À même la rose du cul du clairon, puisque sa bouche est à l’opposite, par où il parle, Fleur-de-Sabre, le Réveil achevé par elle flambant encore dans les derniers échos, sonnait toujours, vers les morts :

Aux caporaux, les évoquant par leur grade, accompagné, d’une syllabe obscène, monosyllabique et réglementaire, qui se faisait, au fond de l’insulte, éplorée et amoureuse :

Aux sergents :

Sergent, tentant…
Sergent, tentant…

Au sergent-major et au tambour-major :

Au rapport sergent-major…
…Il a cinq pieds six pouces
Et des galons en or !

Elle essaya de les corrompre par l’or, et sonna pour les paysans pauvres, « aux lettres » — pour eux : les mandats :

…Des nouvell’s du pays.

Et, « au pas gymnastique », la visite du médecin :

Le voilà qui vient…
.....main,
.....bien.
Il ne vous dira rien.

Elle se retourna, indignée, vers Sacqueville, après un « couac » de sa trompette : du pavillon dégouttaient des larmes :

— C’est toi qui « fais » faux, tu ne sais pas l’air.

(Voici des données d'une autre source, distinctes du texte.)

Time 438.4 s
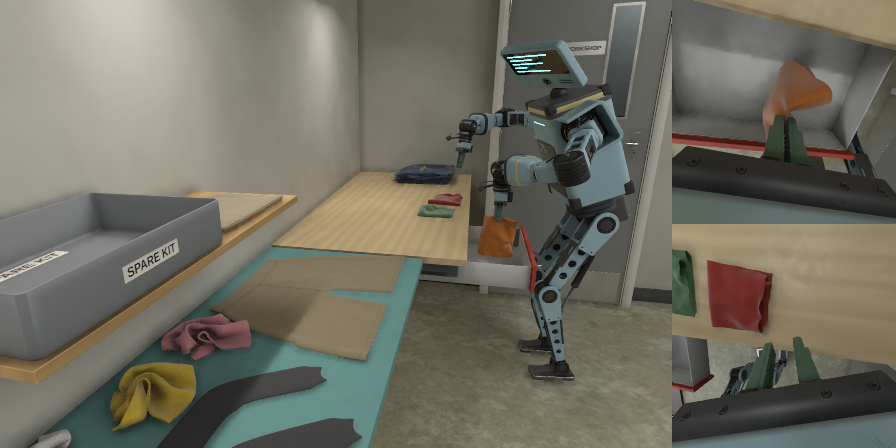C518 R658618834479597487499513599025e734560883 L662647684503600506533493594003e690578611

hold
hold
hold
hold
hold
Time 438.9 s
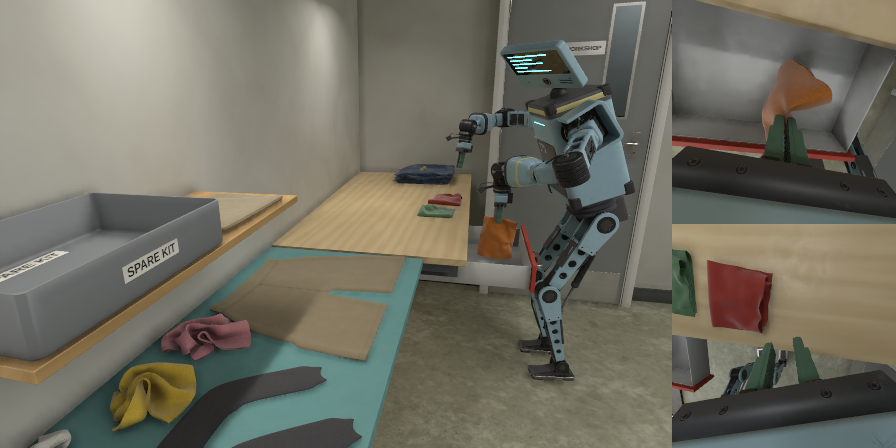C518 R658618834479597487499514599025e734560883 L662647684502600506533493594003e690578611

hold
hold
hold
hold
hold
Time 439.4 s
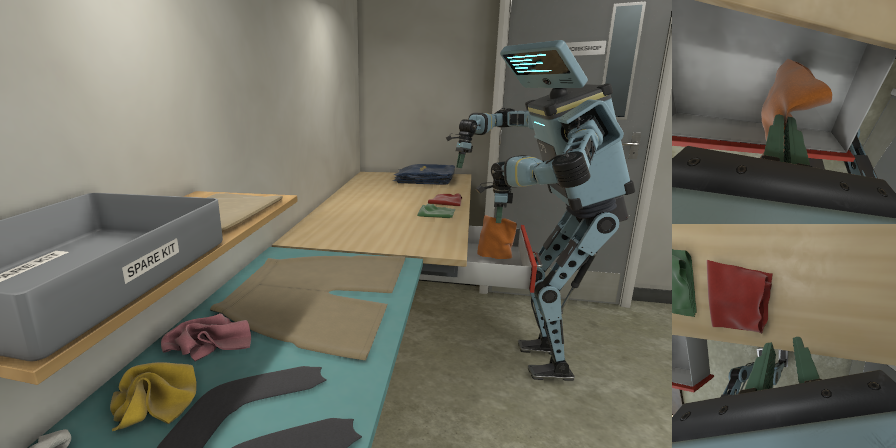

Car debout à ses côtés, dans la vallée, où l’aube humide fumait, il fredonnait malgré lui, deux octaves au-dessous du cuivre grave :

Quando Judex est venturus…

Et pour ne pas se mettre dans le chemin de Fleur-de-Sabre qui courait partout, derrière son ciairon, comme un équilibriste suit, sur son nez, une plume de paon, il s’était assis, sans penser à mal, par terre :

Judex ergo cum sedebit…

— Veux-tu pas dire de cochonneries ? cria la fille furieuse.

Et elle s’en prit aux morts, elle leur coiffa l’oreille du pavillon de cuivre vibrant, elle se jeta sur des corps qu’elle embrassa, elle en secoua d’autres et en gifla d’autres et en resecoua les mêmes, avec de gros mots et des jurons grossiers.